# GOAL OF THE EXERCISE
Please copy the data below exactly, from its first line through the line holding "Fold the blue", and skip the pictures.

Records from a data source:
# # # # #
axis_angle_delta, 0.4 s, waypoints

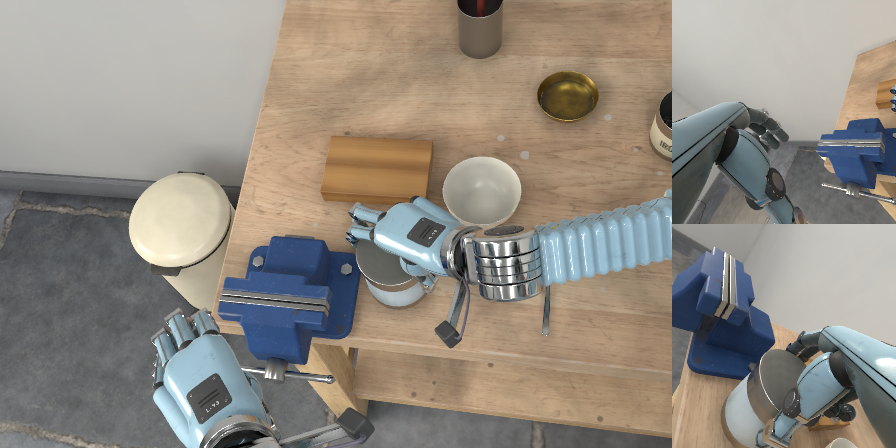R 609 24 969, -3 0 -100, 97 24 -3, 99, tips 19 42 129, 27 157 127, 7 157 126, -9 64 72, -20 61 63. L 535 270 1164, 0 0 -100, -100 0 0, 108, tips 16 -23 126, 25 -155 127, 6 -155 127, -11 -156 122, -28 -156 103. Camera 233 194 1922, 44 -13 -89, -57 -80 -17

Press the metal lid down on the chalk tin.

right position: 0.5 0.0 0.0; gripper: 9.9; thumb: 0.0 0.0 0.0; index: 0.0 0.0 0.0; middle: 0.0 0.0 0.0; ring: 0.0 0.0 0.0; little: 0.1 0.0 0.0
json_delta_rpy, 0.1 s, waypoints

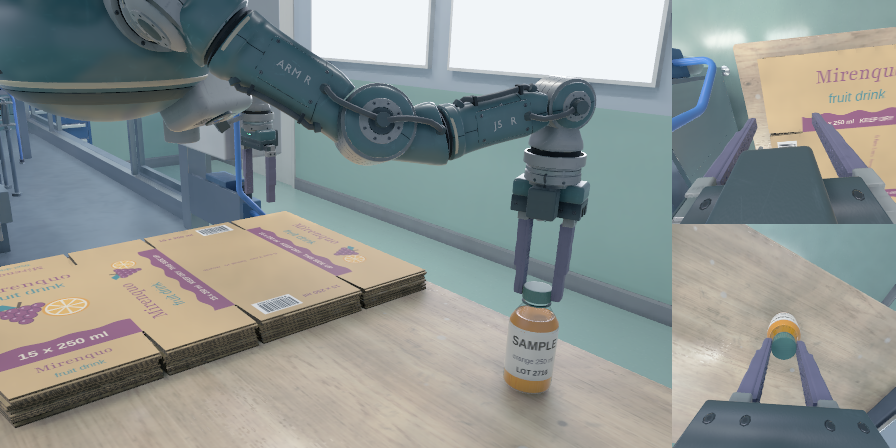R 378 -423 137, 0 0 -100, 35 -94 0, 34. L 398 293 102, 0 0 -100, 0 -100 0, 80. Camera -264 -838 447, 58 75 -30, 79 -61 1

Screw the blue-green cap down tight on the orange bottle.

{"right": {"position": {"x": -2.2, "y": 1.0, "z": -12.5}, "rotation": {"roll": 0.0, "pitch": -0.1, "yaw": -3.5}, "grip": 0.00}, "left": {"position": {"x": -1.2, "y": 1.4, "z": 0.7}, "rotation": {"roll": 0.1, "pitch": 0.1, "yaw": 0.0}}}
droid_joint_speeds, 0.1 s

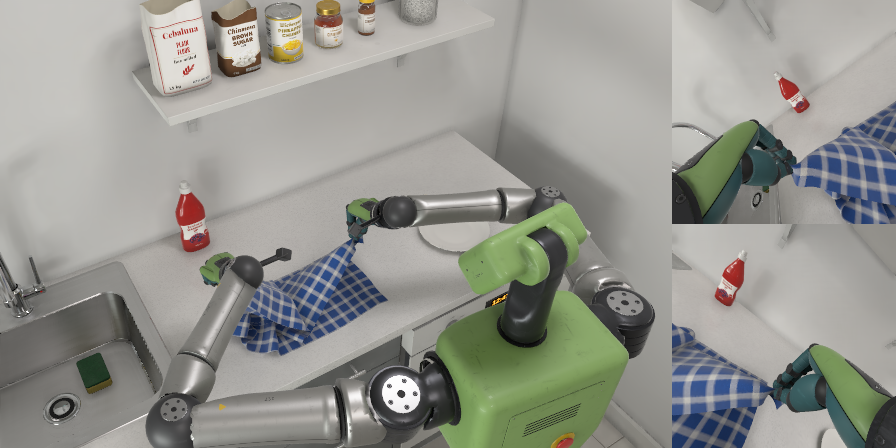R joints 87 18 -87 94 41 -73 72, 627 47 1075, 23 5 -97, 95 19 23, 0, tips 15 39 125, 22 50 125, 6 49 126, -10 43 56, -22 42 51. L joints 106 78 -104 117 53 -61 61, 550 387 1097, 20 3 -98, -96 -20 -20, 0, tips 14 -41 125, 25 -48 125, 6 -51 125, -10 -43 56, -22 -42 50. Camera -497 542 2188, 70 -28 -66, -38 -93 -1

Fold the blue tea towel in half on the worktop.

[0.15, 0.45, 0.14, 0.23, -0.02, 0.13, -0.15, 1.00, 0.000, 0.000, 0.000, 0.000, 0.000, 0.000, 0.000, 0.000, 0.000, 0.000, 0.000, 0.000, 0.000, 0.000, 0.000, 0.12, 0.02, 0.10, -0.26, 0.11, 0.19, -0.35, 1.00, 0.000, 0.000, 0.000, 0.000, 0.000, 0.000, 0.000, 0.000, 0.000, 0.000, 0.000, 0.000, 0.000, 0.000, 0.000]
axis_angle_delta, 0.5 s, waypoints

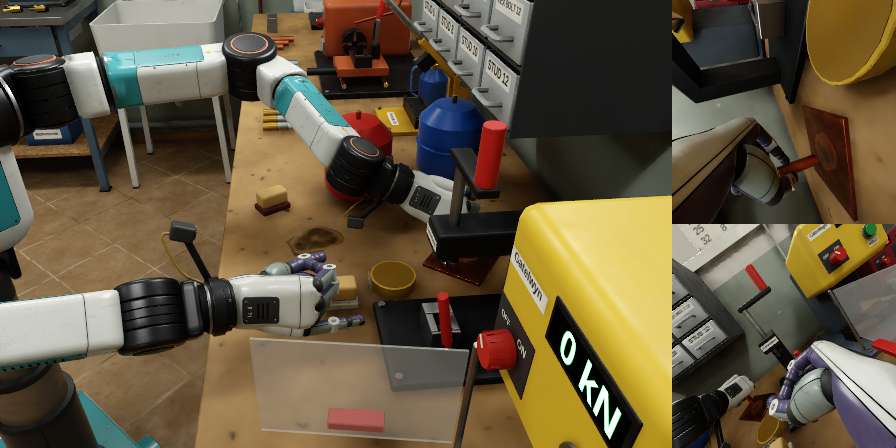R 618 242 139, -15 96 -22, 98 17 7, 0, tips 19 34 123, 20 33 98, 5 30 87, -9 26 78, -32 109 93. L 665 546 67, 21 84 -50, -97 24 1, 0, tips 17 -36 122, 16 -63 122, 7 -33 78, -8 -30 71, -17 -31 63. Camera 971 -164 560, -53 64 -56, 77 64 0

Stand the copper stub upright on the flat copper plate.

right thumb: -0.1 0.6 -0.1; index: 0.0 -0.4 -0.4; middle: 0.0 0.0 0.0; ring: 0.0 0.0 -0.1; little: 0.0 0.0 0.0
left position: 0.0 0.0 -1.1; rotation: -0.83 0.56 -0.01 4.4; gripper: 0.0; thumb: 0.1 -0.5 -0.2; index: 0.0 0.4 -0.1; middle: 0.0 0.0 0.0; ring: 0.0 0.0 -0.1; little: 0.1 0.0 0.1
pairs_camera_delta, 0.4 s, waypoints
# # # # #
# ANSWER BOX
axis_angle_delta, 0.4 s, waypoints

R 609 24 969, -3 0 -100, 97 24 -3, 99, tips 19 42 129, 27 157 127, 7 157 126, -9 64 72, -20 61 63. L 535 270 1164, 0 0 -100, -100 0 0, 108, tips 16 -23 126, 25 -155 127, 6 -155 127, -11 -156 122, -28 -156 103. Camera 233 194 1922, 44 -13 -89, -57 -80 -17

Press the metal lid down on the chalk tin.

right position: 0.5 0.0 0.0; gripper: 9.9; thumb: 0.0 0.0 0.0; index: 0.0 0.0 0.0; middle: 0.0 0.0 0.0; ring: 0.0 0.0 0.0; little: 0.1 0.0 0.0
json_delta_rpy, 0.1 s, waypoints

R 378 -423 137, 0 0 -100, 35 -94 0, 34. L 398 293 102, 0 0 -100, 0 -100 0, 80. Camera -264 -838 447, 58 75 -30, 79 -61 1

Screw the blue-green cap down tight on the orange bottle.

{"right": {"position": {"x": -2.2, "y": 1.0, "z": -12.5}, "rotation": {"roll": 0.0, "pitch": -0.1, "yaw": -3.5}, "grip": 0.00}, "left": {"position": {"x": -1.2, "y": 1.4, "z": 0.7}, "rotation": {"roll": 0.1, "pitch": 0.1, "yaw": 0.0}}}
droid_joint_speeds, 0.1 s

R joints 87 18 -87 94 41 -73 72, 627 47 1075, 23 5 -97, 95 19 23, 0, tips 15 39 125, 22 50 125, 6 49 126, -10 43 56, -22 42 51. L joints 106 78 -104 117 53 -61 61, 550 387 1097, 20 3 -98, -96 -20 -20, 0, tips 14 -41 125, 25 -48 125, 6 -51 125, -10 -43 56, -22 -42 50. Camera -497 542 2188, 70 -28 -66, -38 -93 -1

Fold the blue tea towel in half on the worktop.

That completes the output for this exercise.